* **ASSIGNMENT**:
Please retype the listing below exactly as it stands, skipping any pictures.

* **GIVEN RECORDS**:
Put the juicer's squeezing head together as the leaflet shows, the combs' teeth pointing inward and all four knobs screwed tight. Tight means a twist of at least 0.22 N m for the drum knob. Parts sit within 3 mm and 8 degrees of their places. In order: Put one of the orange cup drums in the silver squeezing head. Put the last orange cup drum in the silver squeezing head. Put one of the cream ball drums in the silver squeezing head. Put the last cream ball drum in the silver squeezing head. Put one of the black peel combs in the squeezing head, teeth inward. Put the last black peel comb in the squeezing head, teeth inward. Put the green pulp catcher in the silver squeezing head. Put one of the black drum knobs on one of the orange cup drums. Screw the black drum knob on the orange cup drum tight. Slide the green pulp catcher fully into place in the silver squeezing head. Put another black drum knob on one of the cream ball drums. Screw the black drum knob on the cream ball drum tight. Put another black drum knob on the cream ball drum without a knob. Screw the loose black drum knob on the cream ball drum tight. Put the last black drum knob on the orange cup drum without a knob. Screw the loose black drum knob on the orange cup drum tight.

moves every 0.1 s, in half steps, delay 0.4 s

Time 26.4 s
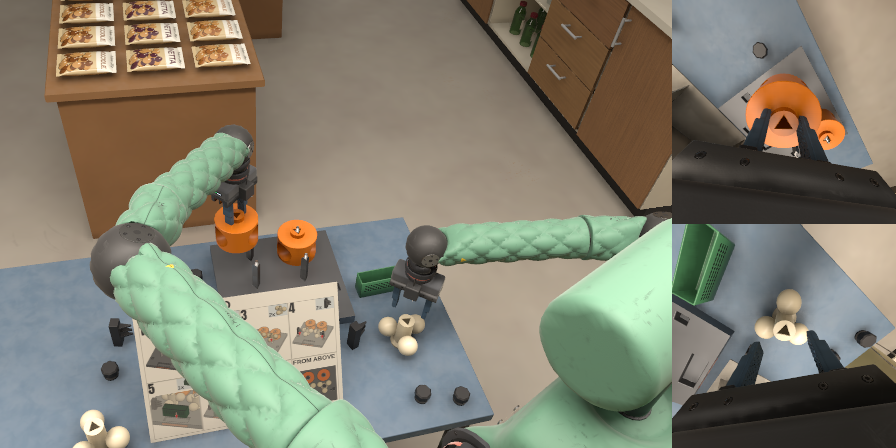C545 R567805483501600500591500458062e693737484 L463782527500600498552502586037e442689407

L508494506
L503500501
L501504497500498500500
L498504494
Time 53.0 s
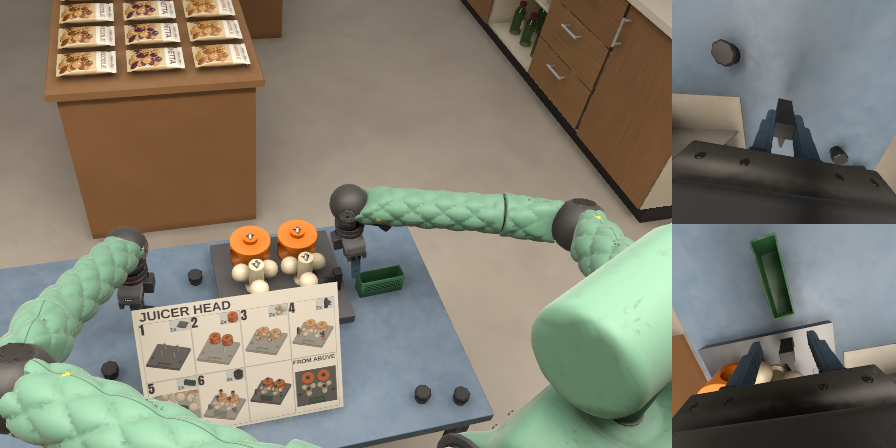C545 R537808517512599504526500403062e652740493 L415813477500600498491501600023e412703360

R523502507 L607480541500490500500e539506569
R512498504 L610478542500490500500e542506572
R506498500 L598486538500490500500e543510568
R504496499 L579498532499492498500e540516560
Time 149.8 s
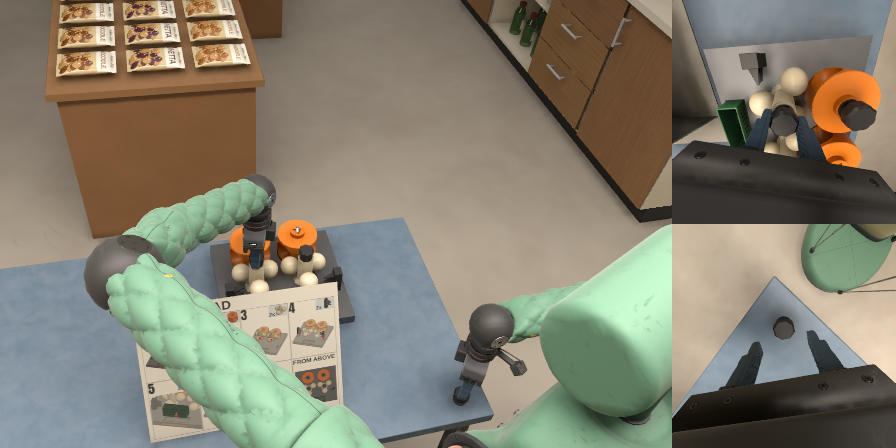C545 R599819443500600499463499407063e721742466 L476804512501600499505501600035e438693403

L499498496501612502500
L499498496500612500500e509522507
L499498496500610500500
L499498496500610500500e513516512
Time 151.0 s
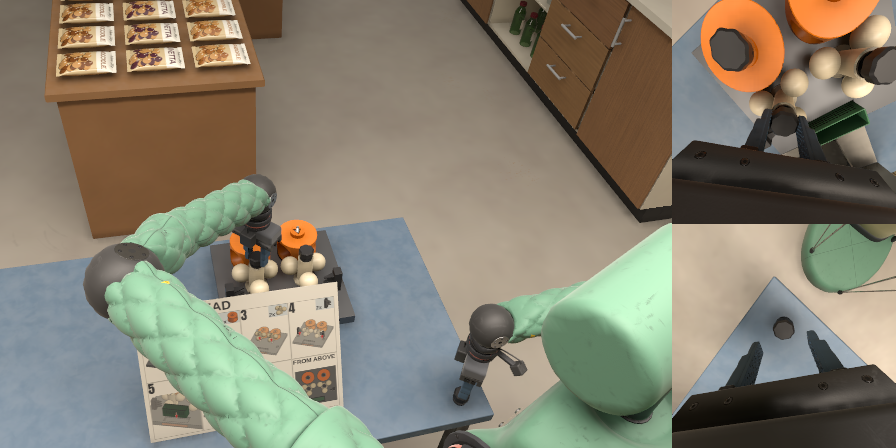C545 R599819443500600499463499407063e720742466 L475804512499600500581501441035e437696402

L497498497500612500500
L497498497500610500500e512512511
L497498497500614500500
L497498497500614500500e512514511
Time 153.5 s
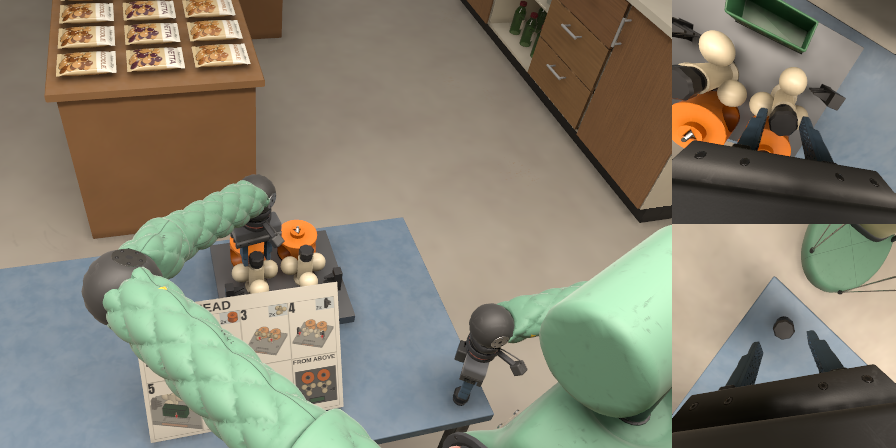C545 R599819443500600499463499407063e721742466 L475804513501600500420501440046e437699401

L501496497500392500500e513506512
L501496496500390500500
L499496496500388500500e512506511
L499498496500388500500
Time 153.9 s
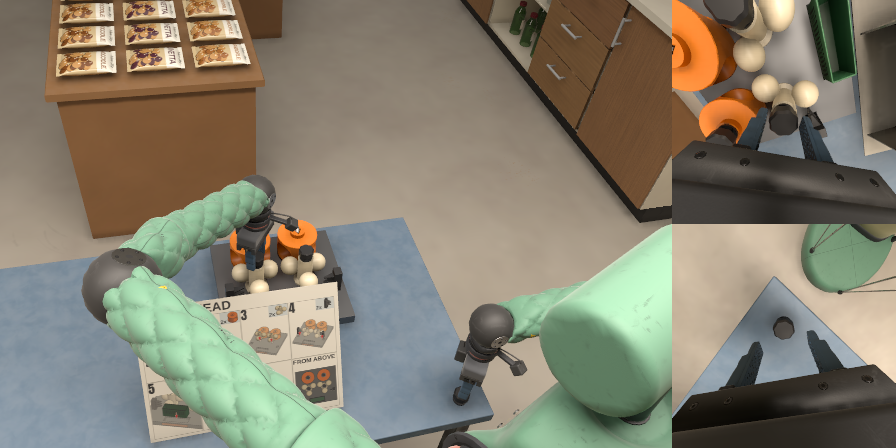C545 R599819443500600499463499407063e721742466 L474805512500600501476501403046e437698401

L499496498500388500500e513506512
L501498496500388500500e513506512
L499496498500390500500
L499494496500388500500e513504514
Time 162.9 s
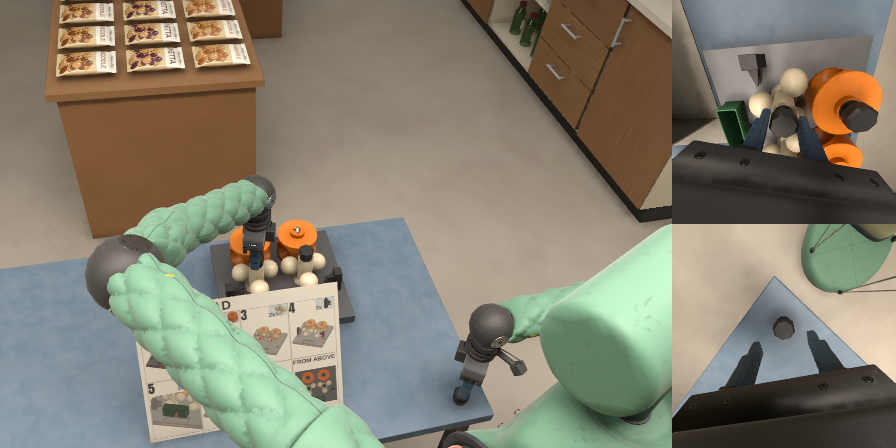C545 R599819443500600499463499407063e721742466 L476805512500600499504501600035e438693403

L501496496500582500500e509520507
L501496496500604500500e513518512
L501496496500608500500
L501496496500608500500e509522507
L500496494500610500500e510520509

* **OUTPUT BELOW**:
Put the juicer's squeezing head together as the leaflet shows, the combs' teeth pointing inward and all four knobs screwed tight. Tight means a twist of at least 0.22 N m for the drum knob. Parts sit within 3 mm and 8 degrees of their places. In order: Put one of the orange cup drums in the silver squeezing head. Put the last orange cup drum in the silver squeezing head. Put one of the cream ball drums in the silver squeezing head. Put the last cream ball drum in the silver squeezing head. Put one of the black peel combs in the squeezing head, teeth inward. Put the last black peel comb in the squeezing head, teeth inward. Put the green pulp catcher in the silver squeezing head. Put one of the black drum knobs on one of the orange cup drums. Screw the black drum knob on the orange cup drum tight. Slide the green pulp catcher fully into place in the silver squeezing head. Put another black drum knob on one of the cream ball drums. Screw the black drum knob on the cream ball drum tight. Put another black drum knob on the cream ball drum without a knob. Screw the loose black drum knob on the cream ball drum tight. Put the last black drum knob on the orange cup drum without a knob. Screw the loose black drum knob on the orange cup drum tight.

moves every 0.1 s, in half steps, delay 0.4 s

Time 26.4 s
C545 R567805483501600500591500458062e693737484 L463782527500600498552502586037e442689407

L508494506
L503500501
L501504497500498500500
L498504494
Time 53.0 s
C545 R537808517512599504526500403062e652740493 L415813477500600498491501600023e412703360

R523502507 L607480541500490500500e539506569
R512498504 L610478542500490500500e542506572
R506498500 L598486538500490500500e543510568
R504496499 L579498532499492498500e540516560
Time 149.8 s
C545 R599819443500600499463499407063e721742466 L476804512501600499505501600035e438693403

L499498496501612502500
L499498496500612500500e509522507
L499498496500610500500
L499498496500610500500e513516512
Time 151.0 s
C545 R599819443500600499463499407063e720742466 L475804512499600500581501441035e437696402

L497498497500612500500
L497498497500610500500e512512511
L497498497500614500500
L497498497500614500500e512514511
Time 153.5 s
C545 R599819443500600499463499407063e721742466 L475804513501600500420501440046e437699401

L501496497500392500500e513506512
L501496496500390500500
L499496496500388500500e512506511
L499498496500388500500
Time 153.9 s
C545 R599819443500600499463499407063e721742466 L474805512500600501476501403046e437698401

L499496498500388500500e513506512
L501498496500388500500e513506512
L499496498500390500500
L499494496500388500500e513504514
Time 162.9 s
C545 R599819443500600499463499407063e721742466 L476805512500600499504501600035e438693403

L501496496500582500500e509520507
L501496496500604500500e513518512
L501496496500608500500
L501496496500608500500e509522507
L500496494500610500500e510520509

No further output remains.